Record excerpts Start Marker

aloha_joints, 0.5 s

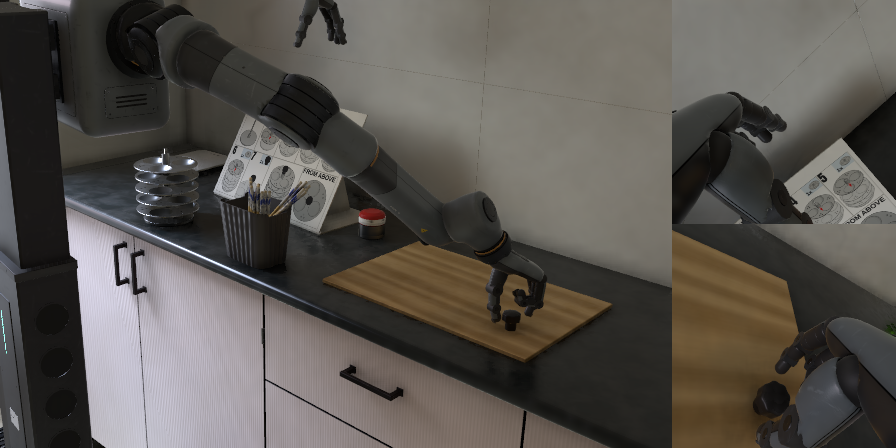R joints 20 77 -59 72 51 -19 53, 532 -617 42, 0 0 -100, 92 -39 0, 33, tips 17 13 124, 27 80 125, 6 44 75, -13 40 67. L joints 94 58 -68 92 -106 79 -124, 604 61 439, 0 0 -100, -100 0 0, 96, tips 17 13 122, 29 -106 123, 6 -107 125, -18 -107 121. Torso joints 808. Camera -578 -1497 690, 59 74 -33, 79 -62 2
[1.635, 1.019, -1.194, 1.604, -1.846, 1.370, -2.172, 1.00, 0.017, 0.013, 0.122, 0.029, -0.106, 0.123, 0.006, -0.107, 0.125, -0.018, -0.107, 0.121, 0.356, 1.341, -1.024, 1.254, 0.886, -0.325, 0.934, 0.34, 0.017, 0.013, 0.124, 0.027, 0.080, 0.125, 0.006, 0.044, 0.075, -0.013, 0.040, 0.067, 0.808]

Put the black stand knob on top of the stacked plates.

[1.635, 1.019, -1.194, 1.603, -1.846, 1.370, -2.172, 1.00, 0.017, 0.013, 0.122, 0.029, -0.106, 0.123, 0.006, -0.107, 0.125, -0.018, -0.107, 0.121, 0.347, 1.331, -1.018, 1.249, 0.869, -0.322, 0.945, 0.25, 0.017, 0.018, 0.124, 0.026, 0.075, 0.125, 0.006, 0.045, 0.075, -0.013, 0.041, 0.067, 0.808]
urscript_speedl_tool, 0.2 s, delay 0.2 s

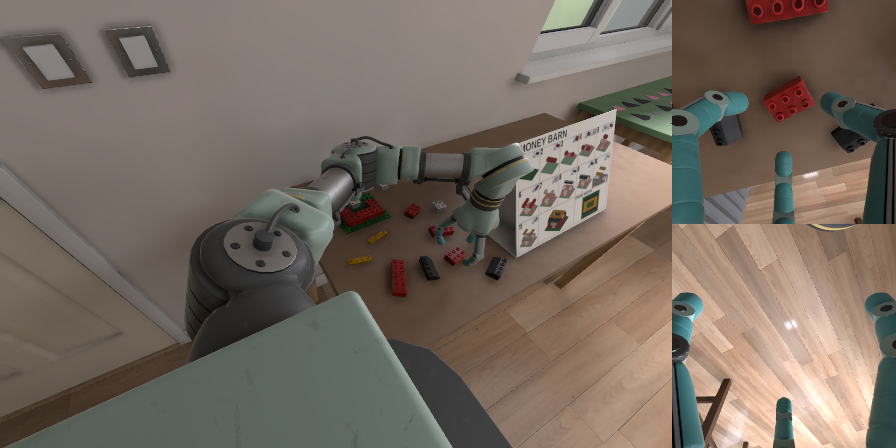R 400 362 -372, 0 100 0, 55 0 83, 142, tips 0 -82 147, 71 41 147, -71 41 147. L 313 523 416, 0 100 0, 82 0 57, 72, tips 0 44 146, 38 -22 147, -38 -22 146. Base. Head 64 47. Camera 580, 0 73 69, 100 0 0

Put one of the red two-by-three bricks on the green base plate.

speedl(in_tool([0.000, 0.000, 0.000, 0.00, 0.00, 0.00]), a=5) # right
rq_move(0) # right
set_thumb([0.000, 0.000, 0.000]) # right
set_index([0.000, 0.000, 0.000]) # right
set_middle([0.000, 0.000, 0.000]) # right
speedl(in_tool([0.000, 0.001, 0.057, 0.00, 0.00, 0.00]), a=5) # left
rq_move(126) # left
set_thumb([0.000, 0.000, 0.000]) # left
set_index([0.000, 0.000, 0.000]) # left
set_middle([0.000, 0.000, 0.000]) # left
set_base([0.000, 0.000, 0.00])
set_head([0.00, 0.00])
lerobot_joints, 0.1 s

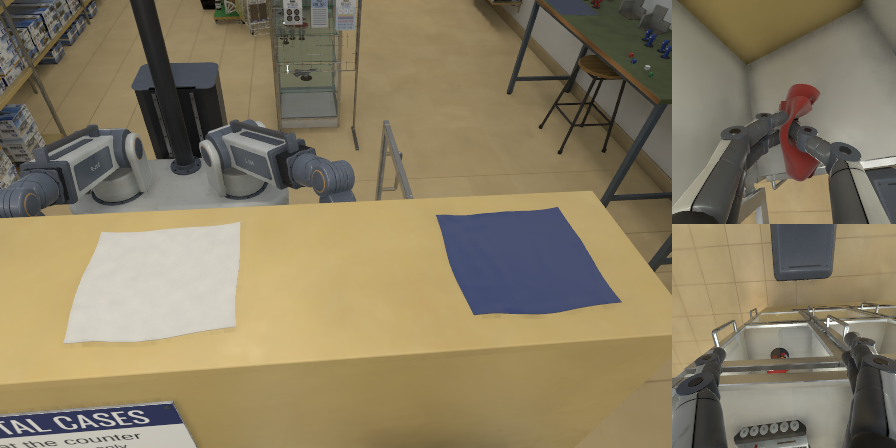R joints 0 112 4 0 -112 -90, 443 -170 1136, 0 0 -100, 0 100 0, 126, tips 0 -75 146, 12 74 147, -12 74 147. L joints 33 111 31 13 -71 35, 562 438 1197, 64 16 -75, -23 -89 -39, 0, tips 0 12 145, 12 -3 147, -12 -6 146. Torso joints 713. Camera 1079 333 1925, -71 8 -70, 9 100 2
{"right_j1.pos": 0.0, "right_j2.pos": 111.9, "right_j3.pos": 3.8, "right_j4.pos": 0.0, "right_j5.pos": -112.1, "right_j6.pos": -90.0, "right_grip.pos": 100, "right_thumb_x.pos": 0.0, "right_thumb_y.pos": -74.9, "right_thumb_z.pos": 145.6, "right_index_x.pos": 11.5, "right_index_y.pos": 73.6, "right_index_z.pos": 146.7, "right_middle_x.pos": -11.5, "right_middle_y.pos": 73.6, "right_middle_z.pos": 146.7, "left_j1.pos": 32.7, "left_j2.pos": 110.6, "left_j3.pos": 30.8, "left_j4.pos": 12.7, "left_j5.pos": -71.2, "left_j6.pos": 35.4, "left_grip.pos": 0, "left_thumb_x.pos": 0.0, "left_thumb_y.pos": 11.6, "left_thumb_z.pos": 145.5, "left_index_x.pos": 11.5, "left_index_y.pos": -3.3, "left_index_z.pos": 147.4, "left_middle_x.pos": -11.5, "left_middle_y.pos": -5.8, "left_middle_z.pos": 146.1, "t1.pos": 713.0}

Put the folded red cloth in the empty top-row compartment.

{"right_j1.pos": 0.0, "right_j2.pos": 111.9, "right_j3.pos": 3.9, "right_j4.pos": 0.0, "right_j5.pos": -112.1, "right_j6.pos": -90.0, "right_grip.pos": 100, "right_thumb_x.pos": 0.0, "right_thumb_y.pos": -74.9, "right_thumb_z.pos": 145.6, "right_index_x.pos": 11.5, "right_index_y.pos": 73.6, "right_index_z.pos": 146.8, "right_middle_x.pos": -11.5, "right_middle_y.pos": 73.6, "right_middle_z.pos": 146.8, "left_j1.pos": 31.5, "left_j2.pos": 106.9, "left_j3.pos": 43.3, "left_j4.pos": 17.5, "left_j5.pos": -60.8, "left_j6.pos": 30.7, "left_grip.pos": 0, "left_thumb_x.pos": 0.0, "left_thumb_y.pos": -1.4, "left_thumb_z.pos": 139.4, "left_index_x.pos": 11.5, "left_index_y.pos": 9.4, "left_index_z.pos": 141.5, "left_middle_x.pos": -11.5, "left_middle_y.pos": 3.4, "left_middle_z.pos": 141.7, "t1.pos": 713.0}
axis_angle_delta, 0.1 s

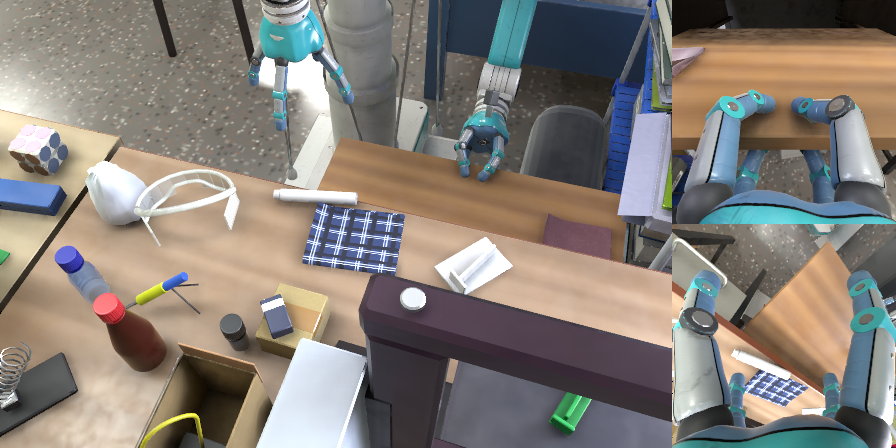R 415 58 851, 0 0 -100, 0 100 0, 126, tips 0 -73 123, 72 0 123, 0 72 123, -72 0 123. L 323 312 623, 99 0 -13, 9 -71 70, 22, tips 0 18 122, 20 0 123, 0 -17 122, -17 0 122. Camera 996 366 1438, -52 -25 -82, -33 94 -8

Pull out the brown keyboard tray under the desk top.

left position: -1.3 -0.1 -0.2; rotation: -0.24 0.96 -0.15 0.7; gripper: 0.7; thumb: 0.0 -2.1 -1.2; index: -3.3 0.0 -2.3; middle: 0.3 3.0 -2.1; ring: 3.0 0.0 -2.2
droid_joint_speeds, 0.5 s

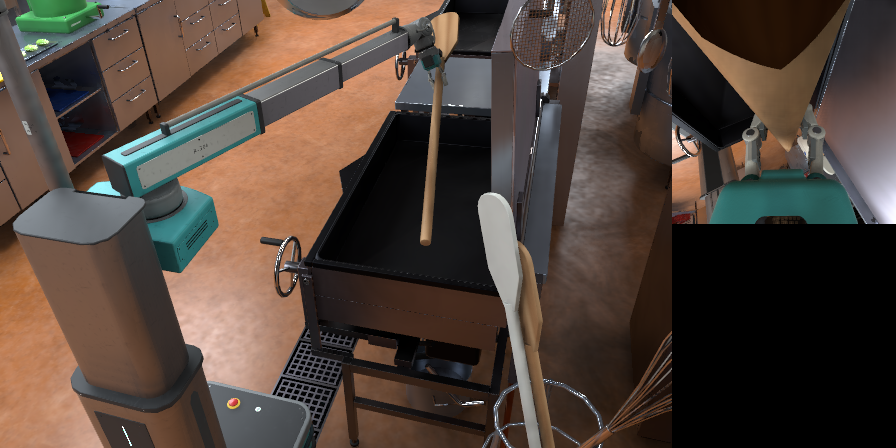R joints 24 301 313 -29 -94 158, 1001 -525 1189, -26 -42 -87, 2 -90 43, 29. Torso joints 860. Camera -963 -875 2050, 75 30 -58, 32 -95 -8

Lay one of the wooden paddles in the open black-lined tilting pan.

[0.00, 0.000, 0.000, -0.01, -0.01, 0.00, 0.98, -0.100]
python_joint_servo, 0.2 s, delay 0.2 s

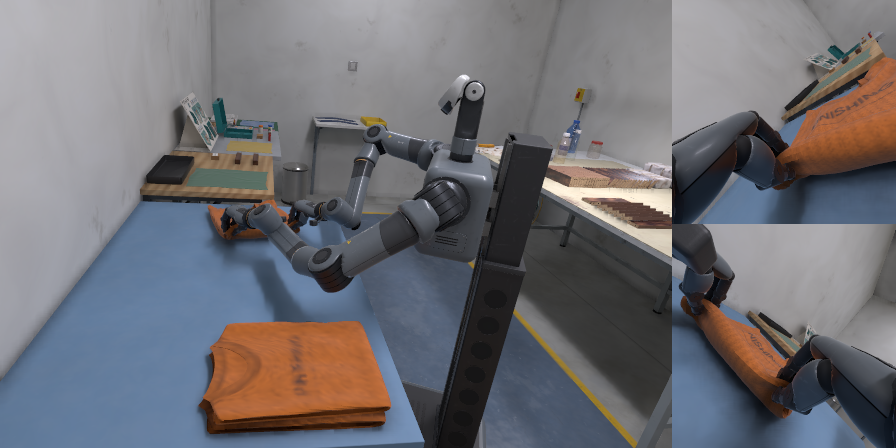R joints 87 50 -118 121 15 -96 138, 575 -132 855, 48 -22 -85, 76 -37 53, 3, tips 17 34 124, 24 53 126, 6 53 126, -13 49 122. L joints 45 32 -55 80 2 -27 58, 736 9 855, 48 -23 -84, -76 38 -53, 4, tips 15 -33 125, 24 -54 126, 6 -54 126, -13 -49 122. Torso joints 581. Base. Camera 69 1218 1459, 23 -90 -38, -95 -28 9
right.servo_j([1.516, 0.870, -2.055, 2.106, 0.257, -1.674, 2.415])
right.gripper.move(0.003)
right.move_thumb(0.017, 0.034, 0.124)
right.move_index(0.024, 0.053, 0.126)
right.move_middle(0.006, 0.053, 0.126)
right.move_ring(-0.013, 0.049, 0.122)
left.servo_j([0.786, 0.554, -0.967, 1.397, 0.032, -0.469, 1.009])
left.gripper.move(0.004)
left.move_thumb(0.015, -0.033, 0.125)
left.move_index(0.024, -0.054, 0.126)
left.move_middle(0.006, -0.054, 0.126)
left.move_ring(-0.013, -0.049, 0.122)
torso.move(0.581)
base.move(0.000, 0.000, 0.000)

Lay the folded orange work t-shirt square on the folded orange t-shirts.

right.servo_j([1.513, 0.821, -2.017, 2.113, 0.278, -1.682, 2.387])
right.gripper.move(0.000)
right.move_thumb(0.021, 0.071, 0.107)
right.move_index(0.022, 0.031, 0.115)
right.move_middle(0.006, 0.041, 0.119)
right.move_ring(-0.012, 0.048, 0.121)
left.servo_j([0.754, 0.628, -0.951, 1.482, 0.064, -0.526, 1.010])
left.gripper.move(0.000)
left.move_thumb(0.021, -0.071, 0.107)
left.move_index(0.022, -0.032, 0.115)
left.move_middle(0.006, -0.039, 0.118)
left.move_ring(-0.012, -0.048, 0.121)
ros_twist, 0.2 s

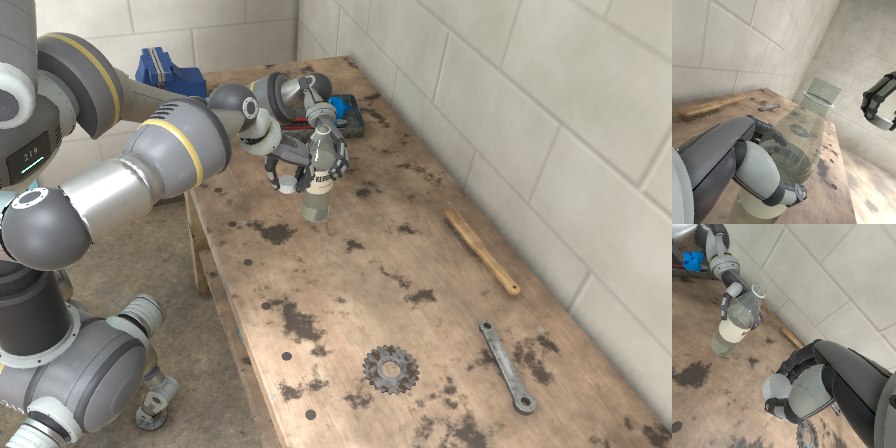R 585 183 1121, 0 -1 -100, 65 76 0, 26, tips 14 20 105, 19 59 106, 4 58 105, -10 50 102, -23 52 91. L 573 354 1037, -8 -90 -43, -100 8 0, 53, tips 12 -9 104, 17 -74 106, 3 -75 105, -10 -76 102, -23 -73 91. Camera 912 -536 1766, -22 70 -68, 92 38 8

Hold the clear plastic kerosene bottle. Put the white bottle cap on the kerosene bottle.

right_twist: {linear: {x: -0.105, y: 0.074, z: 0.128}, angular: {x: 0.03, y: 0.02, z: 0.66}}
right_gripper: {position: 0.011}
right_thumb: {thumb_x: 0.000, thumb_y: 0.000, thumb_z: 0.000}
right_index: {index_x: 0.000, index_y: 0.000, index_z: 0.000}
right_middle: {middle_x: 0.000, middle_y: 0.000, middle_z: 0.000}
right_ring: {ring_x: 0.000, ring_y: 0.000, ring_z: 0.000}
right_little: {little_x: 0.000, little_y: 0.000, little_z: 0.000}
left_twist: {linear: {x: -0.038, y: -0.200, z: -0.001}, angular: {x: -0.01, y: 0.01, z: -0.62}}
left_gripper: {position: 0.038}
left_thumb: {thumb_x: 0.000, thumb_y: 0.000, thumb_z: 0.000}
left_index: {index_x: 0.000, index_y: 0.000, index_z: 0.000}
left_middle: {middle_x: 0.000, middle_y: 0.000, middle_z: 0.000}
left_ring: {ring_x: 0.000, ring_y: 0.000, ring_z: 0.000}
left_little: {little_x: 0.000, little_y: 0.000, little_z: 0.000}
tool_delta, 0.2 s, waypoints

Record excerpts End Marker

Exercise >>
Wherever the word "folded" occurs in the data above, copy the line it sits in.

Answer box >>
Put the folded red cloth in the empty top-row compartment.
Lay the folded orange work t-shirt square on the folded orange t-shirts.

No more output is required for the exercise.